Апрель 1990
Репино
Портрет, пейзаж и интерьер
Как строить твой портрет, дородное палаццо?
Втесался гость Коринф в дорический портал.
Стесняет сброд колонн лепнины опояска.
И зодчий был широк, и каменщик приврал.Меж нами сходство есть, соитье розных родин.
Лишь глянет кто-нибудь, желая угадать,
в какой из них рождён наш многосущий ордер, -
разгадке не нужна во лбу седьмая пядь.Собратен мне твой бред, но с наипущей лаской
пойду и погляжу, поглажу, назову:
мой тайный, милый мой, по кличке "мой миланский",
гераневый балкон – на пруд и на зарю.В окне – карниз и фриз, и бабий бант гирлянды.
Вид гипса – пучеглаз и пялиться горазд
на зрителя. Пора наведаться в герани.
Как в летке пыл и гул, должно быть, так горят.За ели западал сплав ржавчины и злата.
Оранжевый? Жарко́й? Прикрас не обновил
красильщик ни один, и я смиренно знала:
прилипчив и линюч эпитет-анилин.Но есть перо, каким миг бытия врисован
в природу – равный ей. Зарю и пруд сложу
с очнувшейся строкой и, по моим резонам,
"мой бунинский балкон" про мой балкон скажу.Проверить сей туман за Глухово ходила.
А там стоял туман. Стыл островерхий лес.
Всё – вотчина моя. Родимо и едино:
Тамань – я там была, и сям была – Елец.Прости, не прогони, приют порочных таинств.
Когда растет сентябрь, то ластясь, то клубясь,
как жалко я спешу, в пустых полях скитаясь,
сокрыться в мощный плюш и дряблый алебастр.Как я люблю витраж, чей яхонт дважды весел,
как лал и как сапфир, и толстый барельеф,
куда не львиный твой, не родовитый вензель
чванливо привнесен и выпячен: "эЛь эФ".Да, есть и желтизна. Но лишь педант архаик
предтечу помянёт, названье огласит.
В утайке недр земных и словарей сохранен
сородич не цветка, а цвета: гиацинт.Вот схватка и союз стекла с лучом закатным.

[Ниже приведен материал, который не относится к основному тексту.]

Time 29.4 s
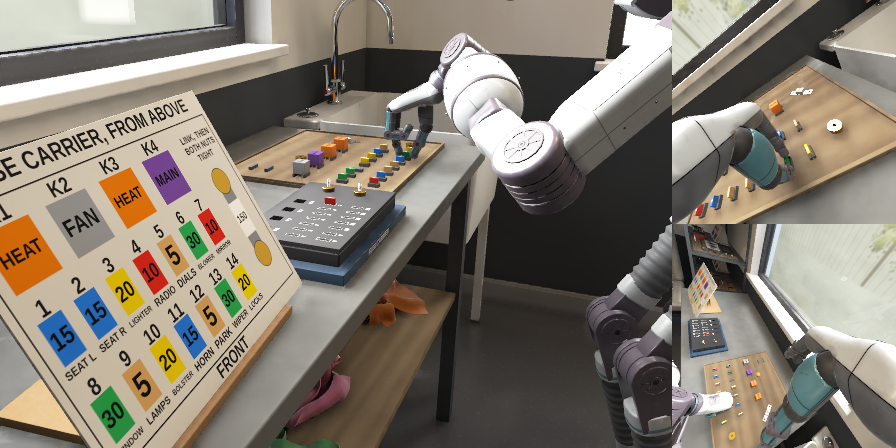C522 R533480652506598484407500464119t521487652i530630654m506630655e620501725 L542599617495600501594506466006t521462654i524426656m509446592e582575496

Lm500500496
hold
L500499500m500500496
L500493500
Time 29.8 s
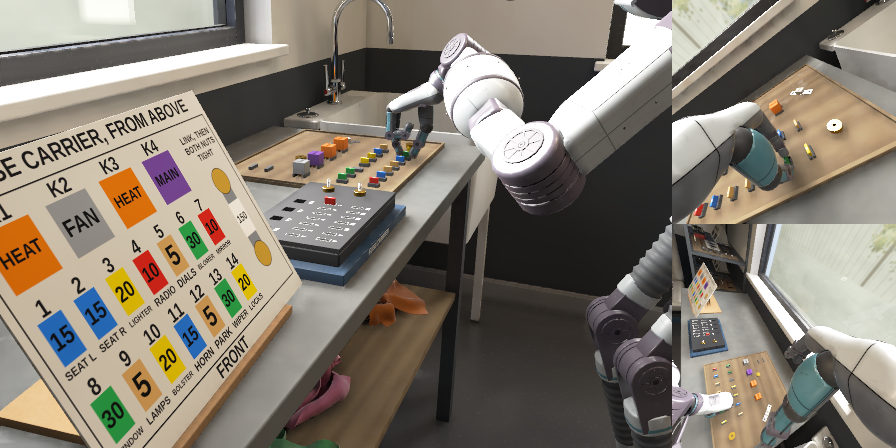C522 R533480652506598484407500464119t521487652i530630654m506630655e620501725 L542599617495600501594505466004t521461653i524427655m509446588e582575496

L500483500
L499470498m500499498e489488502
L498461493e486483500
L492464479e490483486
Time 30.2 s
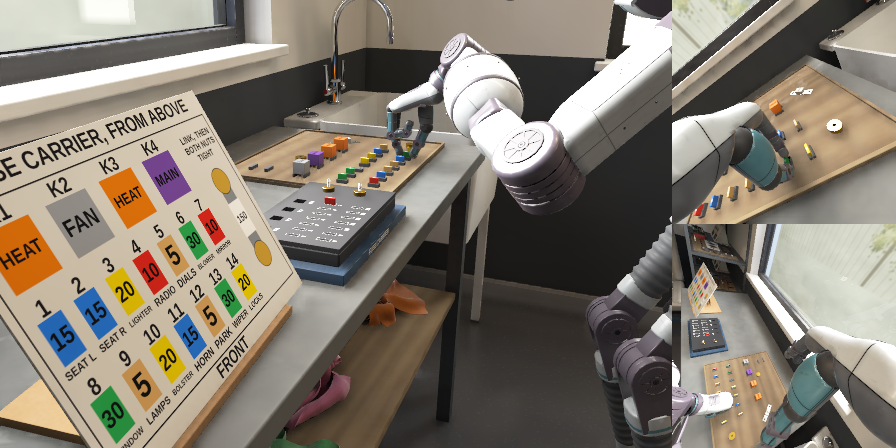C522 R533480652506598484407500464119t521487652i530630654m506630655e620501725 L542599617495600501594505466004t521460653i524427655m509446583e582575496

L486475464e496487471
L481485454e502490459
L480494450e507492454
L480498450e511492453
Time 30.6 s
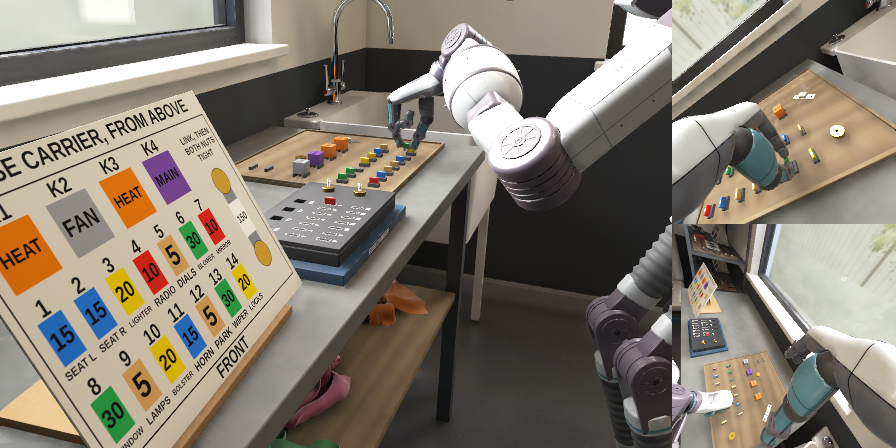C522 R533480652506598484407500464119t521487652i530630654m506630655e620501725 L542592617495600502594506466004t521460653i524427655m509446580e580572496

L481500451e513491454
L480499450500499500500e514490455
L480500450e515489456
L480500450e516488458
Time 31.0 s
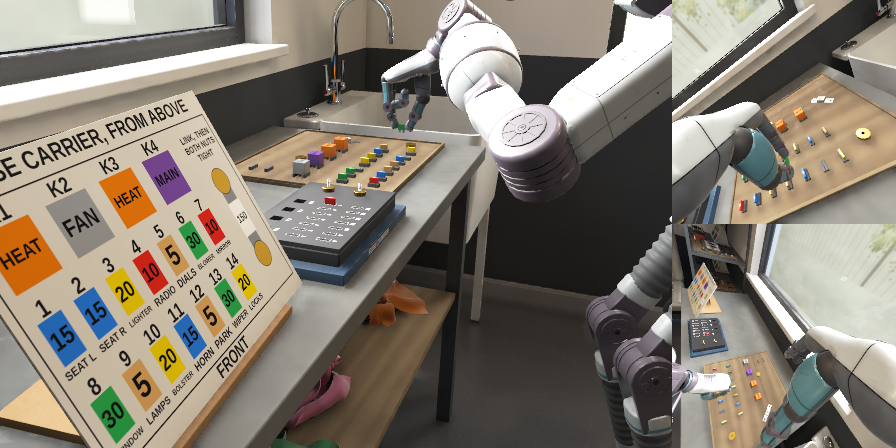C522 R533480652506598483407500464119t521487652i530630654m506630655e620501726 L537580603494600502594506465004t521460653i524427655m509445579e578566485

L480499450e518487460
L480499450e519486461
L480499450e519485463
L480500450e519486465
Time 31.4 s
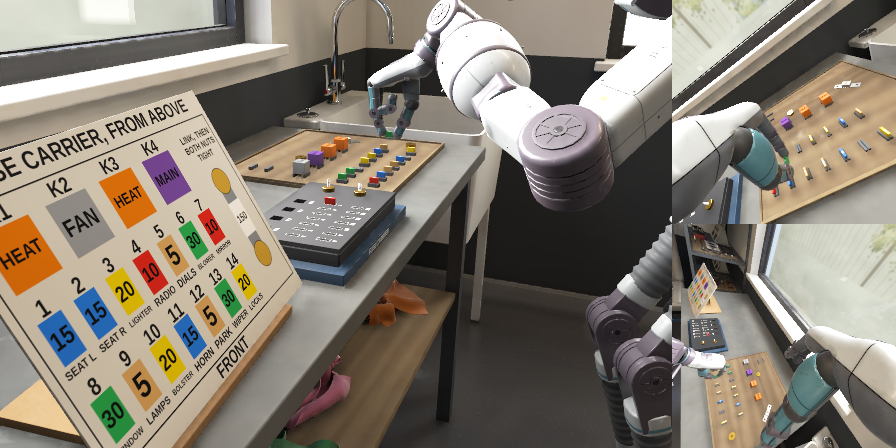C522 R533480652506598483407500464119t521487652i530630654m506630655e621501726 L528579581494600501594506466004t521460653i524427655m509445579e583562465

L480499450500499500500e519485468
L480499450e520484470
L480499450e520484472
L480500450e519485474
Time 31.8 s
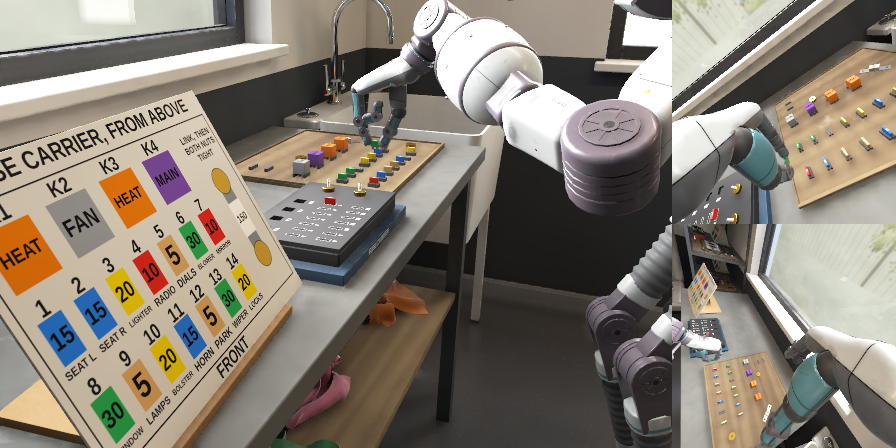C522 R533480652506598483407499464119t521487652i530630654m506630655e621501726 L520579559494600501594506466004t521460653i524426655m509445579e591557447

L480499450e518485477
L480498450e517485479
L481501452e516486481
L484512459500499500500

Их выпечка лежит объёмна и прочна.
Охотится ладонь за синим и за алым,
и в желтом вязнет взор, как алчная пчела.Пруд-изумруд причтёт к сокровищам шкатулка.
Сладчайшей из добыч пребудет вольный парк,
где барышня веков читает том Катулла,
как бабочка веков в мой хлороформ попав.Там, где течет ковер прозрачной галереи,
бюст-памятник забыл: зачем он и кому.
Старинные часы то плач, то говоренье
мне шлют, учуяв шаг по тихому ковру.Пред входом во дворец – мыслителей арена.
Где утренник младой куртины разорил,
не снизошедший знать Палладио Андреа,
под сень враждебных чар вступает русофил.Чем сумерки сплошней, тем ближе италиец,
что в тысяча пятьсот восьмом году рожден
в семье ди Пьетро. У, какие затаились
до времени красы базилик и ротонд.Отчасти, дом, и ты – Палладио обитель.
В тот хрупкий час, когда темно, но и светло,
Виченца – для нее обочин путь обычен -
вовсельником вжилась в заглушное село.И я туда тащусь, не тщась дойти до места.
Возлюбленное мной – чем дале, тем сильней.
Укачана ходьбой, как дрёмою дормеза,
задумчивость хвалю возницы и коней.Десятый час едва – без малой зги услада.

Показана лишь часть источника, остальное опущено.